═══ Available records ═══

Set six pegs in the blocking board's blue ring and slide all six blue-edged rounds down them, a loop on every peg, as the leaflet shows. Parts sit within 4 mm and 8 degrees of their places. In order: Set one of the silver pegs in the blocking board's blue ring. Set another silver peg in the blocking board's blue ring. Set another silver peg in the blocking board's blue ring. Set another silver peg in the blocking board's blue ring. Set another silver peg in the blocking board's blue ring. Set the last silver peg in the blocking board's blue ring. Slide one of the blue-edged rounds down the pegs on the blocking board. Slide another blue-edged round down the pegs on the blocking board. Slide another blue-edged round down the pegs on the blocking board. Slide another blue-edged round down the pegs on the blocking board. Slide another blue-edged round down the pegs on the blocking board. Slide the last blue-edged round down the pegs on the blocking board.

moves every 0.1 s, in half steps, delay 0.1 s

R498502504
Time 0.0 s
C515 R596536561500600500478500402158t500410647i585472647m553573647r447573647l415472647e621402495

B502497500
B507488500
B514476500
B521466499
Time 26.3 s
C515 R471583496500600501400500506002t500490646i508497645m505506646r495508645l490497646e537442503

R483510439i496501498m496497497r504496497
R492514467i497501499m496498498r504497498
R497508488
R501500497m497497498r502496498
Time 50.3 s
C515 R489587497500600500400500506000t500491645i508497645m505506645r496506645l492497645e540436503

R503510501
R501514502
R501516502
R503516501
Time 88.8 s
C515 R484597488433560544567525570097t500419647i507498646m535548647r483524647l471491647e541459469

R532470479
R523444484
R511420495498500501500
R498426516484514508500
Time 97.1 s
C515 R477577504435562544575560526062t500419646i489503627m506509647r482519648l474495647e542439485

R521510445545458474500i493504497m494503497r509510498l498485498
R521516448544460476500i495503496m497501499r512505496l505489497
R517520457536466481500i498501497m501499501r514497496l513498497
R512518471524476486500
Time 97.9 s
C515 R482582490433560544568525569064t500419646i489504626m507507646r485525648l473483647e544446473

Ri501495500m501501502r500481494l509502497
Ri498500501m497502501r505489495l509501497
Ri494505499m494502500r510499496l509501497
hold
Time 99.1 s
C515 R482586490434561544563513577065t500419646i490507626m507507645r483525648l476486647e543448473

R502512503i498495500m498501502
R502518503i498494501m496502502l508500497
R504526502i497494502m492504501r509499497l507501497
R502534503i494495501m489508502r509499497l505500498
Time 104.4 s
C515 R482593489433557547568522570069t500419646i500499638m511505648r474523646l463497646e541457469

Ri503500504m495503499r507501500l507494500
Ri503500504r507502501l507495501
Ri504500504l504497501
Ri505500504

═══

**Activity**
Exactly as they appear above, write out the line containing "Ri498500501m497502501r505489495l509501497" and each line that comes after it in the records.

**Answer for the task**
Ri498500501m497502501r505489495l509501497
Ri494505499m494502500r510499496l509501497
hold
Time 99.1 s
C515 R482586490434561544563513577065t500419646i490507626m507507645r483525648l476486647e543448473

R502512503i498495500m498501502
R502518503i498494501m496502502l508500497
R504526502i497494502m492504501r509499497l507501497
R502534503i494495501m489508502r509499497l505500498
Time 104.4 s
C515 R482593489433557547568522570069t500419646i500499638m511505648r474523646l463497646e541457469

Ri503500504m495503499r507501500l507494500
Ri503500504r507502501l507495501
Ri504500504l504497501
Ri505500504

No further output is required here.